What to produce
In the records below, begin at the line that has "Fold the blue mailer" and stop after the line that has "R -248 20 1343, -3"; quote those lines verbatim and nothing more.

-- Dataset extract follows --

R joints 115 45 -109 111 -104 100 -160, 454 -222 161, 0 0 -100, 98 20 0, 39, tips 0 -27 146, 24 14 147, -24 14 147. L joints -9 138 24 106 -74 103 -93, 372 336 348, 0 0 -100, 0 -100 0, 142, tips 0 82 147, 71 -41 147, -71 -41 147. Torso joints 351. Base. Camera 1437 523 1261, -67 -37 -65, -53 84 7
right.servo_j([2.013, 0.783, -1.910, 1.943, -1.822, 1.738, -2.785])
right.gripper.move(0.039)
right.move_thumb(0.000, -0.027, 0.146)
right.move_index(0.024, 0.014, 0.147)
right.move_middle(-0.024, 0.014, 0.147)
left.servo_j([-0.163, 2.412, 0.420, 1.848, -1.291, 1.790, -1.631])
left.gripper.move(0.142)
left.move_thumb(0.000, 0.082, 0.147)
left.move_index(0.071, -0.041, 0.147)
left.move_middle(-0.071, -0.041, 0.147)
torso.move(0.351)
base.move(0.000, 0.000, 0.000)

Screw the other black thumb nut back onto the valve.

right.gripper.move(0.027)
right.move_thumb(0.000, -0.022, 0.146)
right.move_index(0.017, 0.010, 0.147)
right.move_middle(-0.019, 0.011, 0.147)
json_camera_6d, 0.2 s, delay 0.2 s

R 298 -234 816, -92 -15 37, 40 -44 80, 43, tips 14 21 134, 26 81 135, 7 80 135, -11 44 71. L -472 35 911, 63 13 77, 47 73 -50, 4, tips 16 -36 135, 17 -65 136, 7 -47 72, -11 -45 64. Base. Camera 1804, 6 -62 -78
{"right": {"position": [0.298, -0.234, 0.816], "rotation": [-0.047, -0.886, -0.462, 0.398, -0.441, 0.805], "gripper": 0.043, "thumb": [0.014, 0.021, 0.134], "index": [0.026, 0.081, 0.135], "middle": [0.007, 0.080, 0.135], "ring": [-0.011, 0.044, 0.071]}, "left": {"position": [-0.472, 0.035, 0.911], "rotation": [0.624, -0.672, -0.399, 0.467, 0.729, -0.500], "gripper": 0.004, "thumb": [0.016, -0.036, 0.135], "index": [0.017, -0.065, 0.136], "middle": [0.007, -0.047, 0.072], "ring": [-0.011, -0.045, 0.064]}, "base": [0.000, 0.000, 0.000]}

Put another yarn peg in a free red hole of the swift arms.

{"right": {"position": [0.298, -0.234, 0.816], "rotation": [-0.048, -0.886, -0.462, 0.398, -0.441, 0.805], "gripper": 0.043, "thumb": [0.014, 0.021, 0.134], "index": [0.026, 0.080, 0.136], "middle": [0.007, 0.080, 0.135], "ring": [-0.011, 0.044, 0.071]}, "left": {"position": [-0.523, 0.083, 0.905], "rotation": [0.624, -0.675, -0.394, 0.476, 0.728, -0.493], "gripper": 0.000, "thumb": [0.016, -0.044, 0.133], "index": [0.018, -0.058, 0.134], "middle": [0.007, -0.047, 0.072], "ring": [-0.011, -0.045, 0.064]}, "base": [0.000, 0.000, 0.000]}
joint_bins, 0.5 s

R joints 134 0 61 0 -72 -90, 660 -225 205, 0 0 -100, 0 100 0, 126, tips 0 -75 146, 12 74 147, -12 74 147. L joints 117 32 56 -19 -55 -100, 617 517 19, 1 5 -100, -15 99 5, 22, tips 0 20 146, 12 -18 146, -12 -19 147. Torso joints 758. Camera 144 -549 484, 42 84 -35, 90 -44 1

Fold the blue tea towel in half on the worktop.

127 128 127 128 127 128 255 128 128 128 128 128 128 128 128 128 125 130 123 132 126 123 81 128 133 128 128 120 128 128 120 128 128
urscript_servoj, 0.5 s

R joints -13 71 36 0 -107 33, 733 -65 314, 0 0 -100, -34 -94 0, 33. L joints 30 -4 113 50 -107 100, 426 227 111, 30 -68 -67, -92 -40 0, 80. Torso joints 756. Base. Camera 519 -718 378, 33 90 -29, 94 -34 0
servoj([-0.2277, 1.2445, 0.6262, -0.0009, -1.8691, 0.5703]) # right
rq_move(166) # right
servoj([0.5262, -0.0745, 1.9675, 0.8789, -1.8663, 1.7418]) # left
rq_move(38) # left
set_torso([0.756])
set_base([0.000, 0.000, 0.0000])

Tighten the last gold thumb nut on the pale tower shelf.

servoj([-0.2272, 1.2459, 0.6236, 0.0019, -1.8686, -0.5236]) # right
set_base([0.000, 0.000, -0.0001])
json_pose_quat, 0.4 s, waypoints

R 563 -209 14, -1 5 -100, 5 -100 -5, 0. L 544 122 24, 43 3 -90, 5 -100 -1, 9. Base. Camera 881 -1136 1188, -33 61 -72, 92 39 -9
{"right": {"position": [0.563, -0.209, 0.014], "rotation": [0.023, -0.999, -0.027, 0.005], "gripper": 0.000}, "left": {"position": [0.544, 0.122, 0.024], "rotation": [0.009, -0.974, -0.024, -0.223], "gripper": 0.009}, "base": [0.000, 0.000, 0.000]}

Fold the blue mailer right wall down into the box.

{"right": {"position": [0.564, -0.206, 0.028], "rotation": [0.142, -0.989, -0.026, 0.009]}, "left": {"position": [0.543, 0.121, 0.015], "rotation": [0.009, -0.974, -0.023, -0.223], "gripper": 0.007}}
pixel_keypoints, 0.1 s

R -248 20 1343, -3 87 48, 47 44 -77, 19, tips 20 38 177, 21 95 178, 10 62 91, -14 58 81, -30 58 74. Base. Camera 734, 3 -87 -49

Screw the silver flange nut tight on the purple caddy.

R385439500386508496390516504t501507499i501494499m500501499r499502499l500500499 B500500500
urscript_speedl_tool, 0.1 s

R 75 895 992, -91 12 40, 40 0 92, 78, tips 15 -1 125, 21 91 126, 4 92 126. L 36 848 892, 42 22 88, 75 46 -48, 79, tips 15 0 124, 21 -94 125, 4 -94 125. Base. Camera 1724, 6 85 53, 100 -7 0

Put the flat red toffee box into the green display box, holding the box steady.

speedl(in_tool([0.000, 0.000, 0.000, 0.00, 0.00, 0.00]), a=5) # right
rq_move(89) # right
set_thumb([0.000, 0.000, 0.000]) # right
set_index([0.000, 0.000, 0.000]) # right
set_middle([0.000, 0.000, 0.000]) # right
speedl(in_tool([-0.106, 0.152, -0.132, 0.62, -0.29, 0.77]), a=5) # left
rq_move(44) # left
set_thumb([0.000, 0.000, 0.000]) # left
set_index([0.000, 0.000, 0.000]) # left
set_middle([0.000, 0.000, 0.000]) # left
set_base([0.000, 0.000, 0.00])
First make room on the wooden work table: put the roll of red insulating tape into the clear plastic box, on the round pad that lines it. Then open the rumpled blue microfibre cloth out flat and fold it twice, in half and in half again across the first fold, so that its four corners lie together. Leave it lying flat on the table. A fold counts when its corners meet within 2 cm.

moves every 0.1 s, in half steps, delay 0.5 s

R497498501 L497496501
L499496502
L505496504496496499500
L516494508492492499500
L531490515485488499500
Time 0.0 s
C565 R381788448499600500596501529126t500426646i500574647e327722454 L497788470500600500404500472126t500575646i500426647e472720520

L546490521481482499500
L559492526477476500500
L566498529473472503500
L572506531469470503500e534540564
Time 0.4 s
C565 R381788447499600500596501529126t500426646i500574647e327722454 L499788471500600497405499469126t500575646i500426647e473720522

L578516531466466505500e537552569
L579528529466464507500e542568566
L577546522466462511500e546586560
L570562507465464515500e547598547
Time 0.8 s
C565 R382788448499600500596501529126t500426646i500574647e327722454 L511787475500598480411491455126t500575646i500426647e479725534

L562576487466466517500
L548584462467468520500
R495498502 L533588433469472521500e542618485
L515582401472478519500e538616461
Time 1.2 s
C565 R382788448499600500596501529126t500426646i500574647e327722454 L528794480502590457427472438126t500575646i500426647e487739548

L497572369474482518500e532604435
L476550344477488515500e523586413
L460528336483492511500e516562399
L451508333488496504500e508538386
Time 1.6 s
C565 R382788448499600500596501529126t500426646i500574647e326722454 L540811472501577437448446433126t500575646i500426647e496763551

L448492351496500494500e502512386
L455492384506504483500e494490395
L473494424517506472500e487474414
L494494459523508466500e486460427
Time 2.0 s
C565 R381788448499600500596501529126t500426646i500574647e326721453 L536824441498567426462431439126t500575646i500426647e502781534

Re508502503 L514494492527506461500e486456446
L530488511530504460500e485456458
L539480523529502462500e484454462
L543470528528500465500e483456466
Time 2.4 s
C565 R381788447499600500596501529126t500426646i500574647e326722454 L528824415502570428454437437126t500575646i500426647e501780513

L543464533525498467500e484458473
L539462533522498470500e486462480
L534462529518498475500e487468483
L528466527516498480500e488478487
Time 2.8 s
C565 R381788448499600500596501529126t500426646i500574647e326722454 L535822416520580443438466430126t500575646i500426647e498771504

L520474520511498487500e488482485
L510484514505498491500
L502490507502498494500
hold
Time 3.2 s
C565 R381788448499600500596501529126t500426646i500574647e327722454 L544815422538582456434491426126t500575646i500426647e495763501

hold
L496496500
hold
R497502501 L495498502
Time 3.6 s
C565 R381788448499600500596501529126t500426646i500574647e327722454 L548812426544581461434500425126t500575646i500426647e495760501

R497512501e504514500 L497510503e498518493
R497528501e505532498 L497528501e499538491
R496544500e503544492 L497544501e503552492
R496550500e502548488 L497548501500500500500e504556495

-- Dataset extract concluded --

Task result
Fold the blue mailer right wall down into the box.

{"right": {"position": [0.564, -0.206, 0.028], "rotation": [0.142, -0.989, -0.026, 0.009]}, "left": {"position": [0.543, 0.121, 0.015], "rotation": [0.009, -0.974, -0.023, -0.223], "gripper": 0.007}}
pixel_keypoints, 0.1 s

R -248 20 1343, -3 87 48, 47 44 -77, 19, tips 20 38 177, 21 95 178, 10 62 91, -14 58 81, -30 58 74. Base. Camera 734, 3 -87 -49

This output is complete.